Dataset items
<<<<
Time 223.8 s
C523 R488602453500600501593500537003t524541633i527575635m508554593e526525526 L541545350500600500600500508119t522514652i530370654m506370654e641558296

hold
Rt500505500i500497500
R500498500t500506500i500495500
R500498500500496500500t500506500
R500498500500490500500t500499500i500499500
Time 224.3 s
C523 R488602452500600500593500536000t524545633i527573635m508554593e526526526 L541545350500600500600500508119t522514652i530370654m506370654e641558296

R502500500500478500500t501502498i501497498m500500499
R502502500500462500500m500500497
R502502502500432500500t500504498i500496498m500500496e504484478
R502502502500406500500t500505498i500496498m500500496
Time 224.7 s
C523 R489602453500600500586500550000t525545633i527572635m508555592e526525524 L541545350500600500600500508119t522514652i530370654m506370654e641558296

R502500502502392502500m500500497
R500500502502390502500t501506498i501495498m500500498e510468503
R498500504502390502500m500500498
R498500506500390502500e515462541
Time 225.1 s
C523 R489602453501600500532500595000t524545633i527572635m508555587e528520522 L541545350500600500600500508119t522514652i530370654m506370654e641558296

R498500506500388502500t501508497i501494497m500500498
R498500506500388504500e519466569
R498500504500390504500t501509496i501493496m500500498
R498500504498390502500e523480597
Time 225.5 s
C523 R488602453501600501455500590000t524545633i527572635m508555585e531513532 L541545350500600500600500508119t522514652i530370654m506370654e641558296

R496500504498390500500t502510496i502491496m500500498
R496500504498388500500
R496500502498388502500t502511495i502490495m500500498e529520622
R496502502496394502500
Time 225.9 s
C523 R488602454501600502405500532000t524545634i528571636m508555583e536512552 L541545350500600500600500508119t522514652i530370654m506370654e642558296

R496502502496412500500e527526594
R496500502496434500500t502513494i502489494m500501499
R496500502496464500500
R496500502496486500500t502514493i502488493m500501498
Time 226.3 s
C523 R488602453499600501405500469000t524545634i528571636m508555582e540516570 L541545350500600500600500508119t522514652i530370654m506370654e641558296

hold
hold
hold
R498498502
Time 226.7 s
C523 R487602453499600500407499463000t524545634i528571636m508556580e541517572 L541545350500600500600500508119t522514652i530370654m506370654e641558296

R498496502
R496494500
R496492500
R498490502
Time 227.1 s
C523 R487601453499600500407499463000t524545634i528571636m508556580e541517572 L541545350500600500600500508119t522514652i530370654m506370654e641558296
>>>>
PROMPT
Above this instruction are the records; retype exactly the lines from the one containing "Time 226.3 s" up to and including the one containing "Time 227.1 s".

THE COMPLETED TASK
Time 226.3 s
C523 R488602453499600501405500469000t524545634i528571636m508555582e540516570 L541545350500600500600500508119t522514652i530370654m506370654e641558296

hold
hold
hold
R498498502
Time 226.7 s
C523 R487602453499600500407499463000t524545634i528571636m508556580e541517572 L541545350500600500600500508119t522514652i530370654m506370654e641558296

R498496502
R496494500
R496492500
R498490502
Time 227.1 s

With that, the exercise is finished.